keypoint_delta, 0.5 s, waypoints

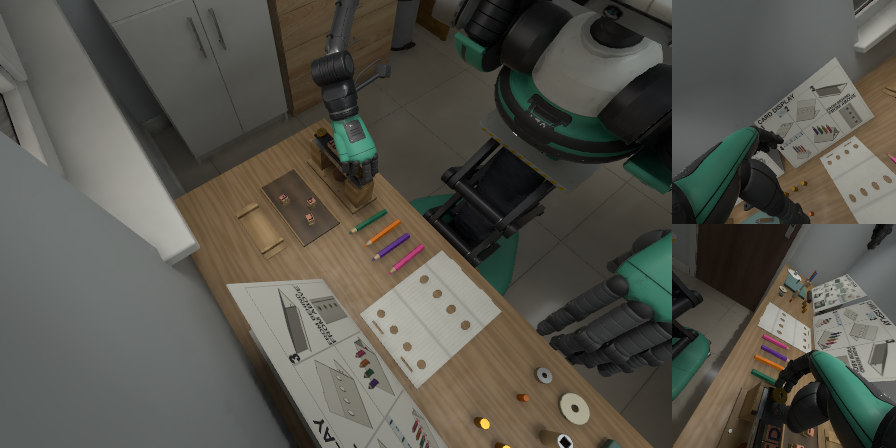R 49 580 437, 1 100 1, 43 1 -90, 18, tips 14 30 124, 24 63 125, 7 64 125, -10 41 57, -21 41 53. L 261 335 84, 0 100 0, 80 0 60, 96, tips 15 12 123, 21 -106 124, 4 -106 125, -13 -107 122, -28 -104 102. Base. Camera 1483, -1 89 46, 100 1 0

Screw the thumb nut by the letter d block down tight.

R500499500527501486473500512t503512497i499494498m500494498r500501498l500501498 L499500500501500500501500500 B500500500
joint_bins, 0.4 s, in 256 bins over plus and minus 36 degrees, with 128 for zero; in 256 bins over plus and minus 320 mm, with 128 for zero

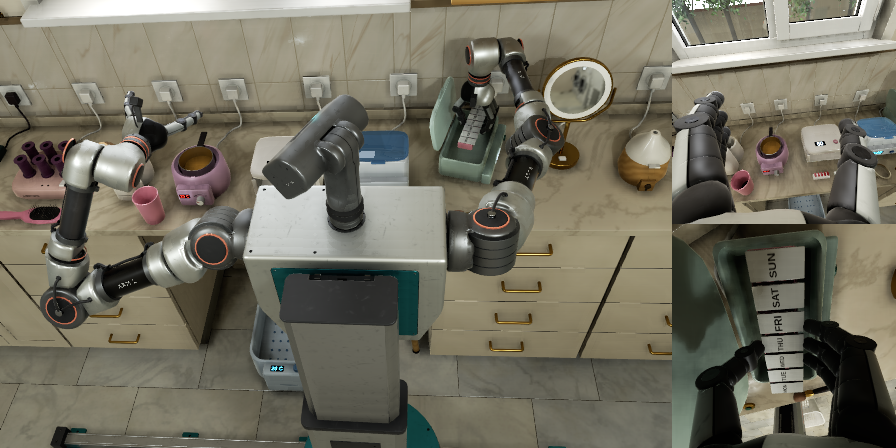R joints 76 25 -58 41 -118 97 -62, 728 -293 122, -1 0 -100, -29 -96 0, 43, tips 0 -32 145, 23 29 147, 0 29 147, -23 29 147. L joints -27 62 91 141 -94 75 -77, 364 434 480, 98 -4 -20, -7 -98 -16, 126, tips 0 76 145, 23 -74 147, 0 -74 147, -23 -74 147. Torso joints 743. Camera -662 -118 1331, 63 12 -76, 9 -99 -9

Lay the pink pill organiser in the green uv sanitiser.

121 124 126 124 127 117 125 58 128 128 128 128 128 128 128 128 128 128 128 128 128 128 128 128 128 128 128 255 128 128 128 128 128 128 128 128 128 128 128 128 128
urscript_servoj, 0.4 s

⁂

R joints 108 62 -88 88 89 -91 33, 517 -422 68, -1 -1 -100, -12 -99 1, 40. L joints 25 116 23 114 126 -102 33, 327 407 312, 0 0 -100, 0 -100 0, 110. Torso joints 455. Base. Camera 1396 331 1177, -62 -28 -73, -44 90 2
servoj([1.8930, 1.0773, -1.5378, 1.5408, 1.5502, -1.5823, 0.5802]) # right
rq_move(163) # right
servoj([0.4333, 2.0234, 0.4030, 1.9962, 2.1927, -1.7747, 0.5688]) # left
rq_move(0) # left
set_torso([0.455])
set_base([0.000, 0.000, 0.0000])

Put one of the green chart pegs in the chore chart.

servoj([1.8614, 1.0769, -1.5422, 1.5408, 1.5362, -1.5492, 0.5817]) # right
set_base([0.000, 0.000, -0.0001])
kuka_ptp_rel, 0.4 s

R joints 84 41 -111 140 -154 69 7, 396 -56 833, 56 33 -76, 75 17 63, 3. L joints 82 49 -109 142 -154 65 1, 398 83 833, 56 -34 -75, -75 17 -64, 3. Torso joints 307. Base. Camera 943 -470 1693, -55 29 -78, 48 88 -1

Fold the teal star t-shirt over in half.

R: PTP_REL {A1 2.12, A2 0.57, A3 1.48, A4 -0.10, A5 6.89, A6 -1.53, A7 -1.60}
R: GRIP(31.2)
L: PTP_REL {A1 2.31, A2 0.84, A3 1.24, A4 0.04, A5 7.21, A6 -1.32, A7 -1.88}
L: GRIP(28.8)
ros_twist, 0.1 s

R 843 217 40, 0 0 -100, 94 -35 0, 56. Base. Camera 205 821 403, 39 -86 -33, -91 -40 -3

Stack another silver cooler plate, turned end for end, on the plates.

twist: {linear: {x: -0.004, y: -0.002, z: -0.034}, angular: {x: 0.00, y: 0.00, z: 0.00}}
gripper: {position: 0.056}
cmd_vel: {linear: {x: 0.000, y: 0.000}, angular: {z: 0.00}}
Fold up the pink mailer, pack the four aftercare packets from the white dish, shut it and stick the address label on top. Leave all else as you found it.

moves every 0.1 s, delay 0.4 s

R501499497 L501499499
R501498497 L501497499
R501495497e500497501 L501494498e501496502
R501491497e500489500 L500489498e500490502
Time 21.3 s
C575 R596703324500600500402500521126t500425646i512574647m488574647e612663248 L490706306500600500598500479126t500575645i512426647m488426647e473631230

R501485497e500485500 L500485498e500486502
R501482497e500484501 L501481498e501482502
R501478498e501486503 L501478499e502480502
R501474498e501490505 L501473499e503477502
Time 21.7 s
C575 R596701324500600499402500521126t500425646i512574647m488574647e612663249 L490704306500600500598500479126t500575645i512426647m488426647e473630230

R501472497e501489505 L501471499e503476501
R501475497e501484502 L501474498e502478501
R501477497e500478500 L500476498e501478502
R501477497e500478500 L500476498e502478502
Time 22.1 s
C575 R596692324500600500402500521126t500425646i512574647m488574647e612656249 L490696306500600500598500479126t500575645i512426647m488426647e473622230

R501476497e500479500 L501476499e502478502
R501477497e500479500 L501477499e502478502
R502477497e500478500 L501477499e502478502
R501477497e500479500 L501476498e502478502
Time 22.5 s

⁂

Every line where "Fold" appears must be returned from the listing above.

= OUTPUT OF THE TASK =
Fold the teal star t-shirt over in half.
Fold up the pink mailer, pack the four aftercare packets from the white dish, shut it and stick the address label on top. Leave all else as you found it.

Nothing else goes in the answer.